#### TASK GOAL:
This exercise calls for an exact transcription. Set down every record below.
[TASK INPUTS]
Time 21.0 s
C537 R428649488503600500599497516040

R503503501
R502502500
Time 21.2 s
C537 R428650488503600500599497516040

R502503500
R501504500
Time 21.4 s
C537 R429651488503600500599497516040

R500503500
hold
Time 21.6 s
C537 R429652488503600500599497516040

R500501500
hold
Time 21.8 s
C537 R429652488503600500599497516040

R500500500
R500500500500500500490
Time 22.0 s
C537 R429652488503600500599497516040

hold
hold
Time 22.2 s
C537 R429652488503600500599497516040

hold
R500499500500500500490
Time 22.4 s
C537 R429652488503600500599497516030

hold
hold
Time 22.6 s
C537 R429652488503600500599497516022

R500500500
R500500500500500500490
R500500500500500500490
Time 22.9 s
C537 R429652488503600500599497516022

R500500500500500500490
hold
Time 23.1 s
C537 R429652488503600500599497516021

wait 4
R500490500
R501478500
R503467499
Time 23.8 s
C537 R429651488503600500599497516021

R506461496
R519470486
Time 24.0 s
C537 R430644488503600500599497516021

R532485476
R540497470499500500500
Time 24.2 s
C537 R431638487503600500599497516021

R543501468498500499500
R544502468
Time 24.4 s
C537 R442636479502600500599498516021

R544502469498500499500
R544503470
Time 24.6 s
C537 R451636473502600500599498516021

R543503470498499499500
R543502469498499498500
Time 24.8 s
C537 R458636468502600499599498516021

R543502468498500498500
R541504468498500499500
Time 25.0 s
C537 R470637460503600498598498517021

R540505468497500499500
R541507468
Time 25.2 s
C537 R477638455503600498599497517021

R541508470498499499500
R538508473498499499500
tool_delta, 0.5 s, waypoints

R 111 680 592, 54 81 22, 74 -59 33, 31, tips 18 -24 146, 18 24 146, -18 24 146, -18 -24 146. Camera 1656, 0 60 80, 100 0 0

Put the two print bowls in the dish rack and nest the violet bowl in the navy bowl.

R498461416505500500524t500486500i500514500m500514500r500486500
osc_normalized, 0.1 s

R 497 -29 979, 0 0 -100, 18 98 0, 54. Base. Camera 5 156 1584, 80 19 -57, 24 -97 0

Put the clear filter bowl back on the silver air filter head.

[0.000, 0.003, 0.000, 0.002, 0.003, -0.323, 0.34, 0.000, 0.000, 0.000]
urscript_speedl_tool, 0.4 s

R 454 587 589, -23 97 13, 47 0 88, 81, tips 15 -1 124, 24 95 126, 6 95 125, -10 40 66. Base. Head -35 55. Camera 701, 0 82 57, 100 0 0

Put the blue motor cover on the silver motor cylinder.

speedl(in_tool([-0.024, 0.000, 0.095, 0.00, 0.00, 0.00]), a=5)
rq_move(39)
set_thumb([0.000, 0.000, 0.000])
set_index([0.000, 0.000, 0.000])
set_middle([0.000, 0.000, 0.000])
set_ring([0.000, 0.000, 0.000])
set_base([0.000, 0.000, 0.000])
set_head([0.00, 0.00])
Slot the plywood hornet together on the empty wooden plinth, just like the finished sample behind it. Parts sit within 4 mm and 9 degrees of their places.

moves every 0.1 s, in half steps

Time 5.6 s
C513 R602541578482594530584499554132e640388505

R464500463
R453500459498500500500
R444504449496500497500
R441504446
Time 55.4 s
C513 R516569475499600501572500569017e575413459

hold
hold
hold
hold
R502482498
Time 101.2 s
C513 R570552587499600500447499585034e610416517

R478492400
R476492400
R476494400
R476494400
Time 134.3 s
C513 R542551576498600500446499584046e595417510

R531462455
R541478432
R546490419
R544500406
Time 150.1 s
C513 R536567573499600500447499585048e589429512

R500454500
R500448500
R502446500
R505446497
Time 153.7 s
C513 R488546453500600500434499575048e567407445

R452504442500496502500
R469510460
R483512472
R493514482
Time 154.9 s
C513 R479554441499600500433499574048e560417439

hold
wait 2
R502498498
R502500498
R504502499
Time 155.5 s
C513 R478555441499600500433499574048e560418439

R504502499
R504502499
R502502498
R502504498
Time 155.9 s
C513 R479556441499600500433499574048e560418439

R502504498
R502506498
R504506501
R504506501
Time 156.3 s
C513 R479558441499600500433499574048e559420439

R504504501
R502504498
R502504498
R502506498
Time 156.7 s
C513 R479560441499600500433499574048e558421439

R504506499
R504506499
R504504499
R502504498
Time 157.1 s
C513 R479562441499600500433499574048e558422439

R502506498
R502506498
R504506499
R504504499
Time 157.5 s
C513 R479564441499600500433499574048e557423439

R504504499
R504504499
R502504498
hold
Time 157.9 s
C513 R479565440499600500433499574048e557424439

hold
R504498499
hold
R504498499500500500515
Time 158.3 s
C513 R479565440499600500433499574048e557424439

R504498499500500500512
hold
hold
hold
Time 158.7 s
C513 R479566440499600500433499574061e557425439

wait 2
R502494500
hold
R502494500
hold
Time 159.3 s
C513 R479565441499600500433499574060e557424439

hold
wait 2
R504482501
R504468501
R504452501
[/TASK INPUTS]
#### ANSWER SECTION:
Time 21.0 s
C537 R428649488503600500599497516040

R503503501
R502502500
Time 21.2 s
C537 R428650488503600500599497516040

R502503500
R501504500
Time 21.4 s
C537 R429651488503600500599497516040

R500503500
hold
Time 21.6 s
C537 R429652488503600500599497516040

R500501500
hold
Time 21.8 s
C537 R429652488503600500599497516040

R500500500
R500500500500500500490
Time 22.0 s
C537 R429652488503600500599497516040

hold
hold
Time 22.2 s
C537 R429652488503600500599497516040

hold
R500499500500500500490
Time 22.4 s
C537 R429652488503600500599497516030

hold
hold
Time 22.6 s
C537 R429652488503600500599497516022

R500500500
R500500500500500500490
R500500500500500500490
Time 22.9 s
C537 R429652488503600500599497516022

R500500500500500500490
hold
Time 23.1 s
C537 R429652488503600500599497516021

wait 4
R500490500
R501478500
R503467499
Time 23.8 s
C537 R429651488503600500599497516021

R506461496
R519470486
Time 24.0 s
C537 R430644488503600500599497516021

R532485476
R540497470499500500500
Time 24.2 s
C537 R431638487503600500599497516021

R543501468498500499500
R544502468
Time 24.4 s
C537 R442636479502600500599498516021

R544502469498500499500
R544503470
Time 24.6 s
C537 R451636473502600500599498516021

R543503470498499499500
R543502469498499498500
Time 24.8 s
C537 R458636468502600499599498516021

R543502468498500498500
R541504468498500499500
Time 25.0 s
C537 R470637460503600498598498517021

R540505468497500499500
R541507468
Time 25.2 s
C537 R477638455503600498599497517021

R541508470498499499500
R538508473498499499500
tool_delta, 0.5 s, waypoints

R 111 680 592, 54 81 22, 74 -59 33, 31, tips 18 -24 146, 18 24 146, -18 24 146, -18 -24 146. Camera 1656, 0 60 80, 100 0 0

Put the two print bowls in the dish rack and nest the violet bowl in the navy bowl.

R498461416505500500524t500486500i500514500m500514500r500486500
osc_normalized, 0.1 s

R 497 -29 979, 0 0 -100, 18 98 0, 54. Base. Camera 5 156 1584, 80 19 -57, 24 -97 0

Put the clear filter bowl back on the silver air filter head.

[0.000, 0.003, 0.000, 0.002, 0.003, -0.323, 0.34, 0.000, 0.000, 0.000]
urscript_speedl_tool, 0.4 s

R 454 587 589, -23 97 13, 47 0 88, 81, tips 15 -1 124, 24 95 126, 6 95 125, -10 40 66. Base. Head -35 55. Camera 701, 0 82 57, 100 0 0

Put the blue motor cover on the silver motor cylinder.

speedl(in_tool([-0.024, 0.000, 0.095, 0.00, 0.00, 0.00]), a=5)
rq_move(39)
set_thumb([0.000, 0.000, 0.000])
set_index([0.000, 0.000, 0.000])
set_middle([0.000, 0.000, 0.000])
set_ring([0.000, 0.000, 0.000])
set_base([0.000, 0.000, 0.000])
set_head([0.00, 0.00])
Slot the plywood hornet together on the empty wooden plinth, just like the finished sample behind it. Parts sit within 4 mm and 9 degrees of their places.

moves every 0.1 s, in half steps

Time 5.6 s
C513 R602541578482594530584499554132e640388505

R464500463
R453500459498500500500
R444504449496500497500
R441504446
Time 55.4 s
C513 R516569475499600501572500569017e575413459

hold
hold
hold
hold
R502482498
Time 101.2 s
C513 R570552587499600500447499585034e610416517

R478492400
R476492400
R476494400
R476494400
Time 134.3 s
C513 R542551576498600500446499584046e595417510

R531462455
R541478432
R546490419
R544500406
Time 150.1 s
C513 R536567573499600500447499585048e589429512

R500454500
R500448500
R502446500
R505446497
Time 153.7 s
C513 R488546453500600500434499575048e567407445

R452504442500496502500
R469510460
R483512472
R493514482
Time 154.9 s
C513 R479554441499600500433499574048e560417439

hold
wait 2
R502498498
R502500498
R504502499
Time 155.5 s
C513 R478555441499600500433499574048e560418439

R504502499
R504502499
R502502498
R502504498
Time 155.9 s
C513 R479556441499600500433499574048e560418439

R502504498
R502506498
R504506501
R504506501
Time 156.3 s
C513 R479558441499600500433499574048e559420439

R504504501
R502504498
R502504498
R502506498
Time 156.7 s
C513 R479560441499600500433499574048e558421439

R504506499
R504506499
R504504499
R502504498
Time 157.1 s
C513 R479562441499600500433499574048e558422439

R502506498
R502506498
R504506499
R504504499
Time 157.5 s
C513 R479564441499600500433499574048e557423439

R504504499
R504504499
R502504498
hold
Time 157.9 s
C513 R479565440499600500433499574048e557424439

hold
R504498499
hold
R504498499500500500515
Time 158.3 s
C513 R479565440499600500433499574048e557424439

R504498499500500500512
hold
hold
hold
Time 158.7 s
C513 R479566440499600500433499574061e557425439

wait 2
R502494500
hold
R502494500
hold
Time 159.3 s
C513 R479565441499600500433499574060e557424439

hold
wait 2
R504482501
R504468501
R504452501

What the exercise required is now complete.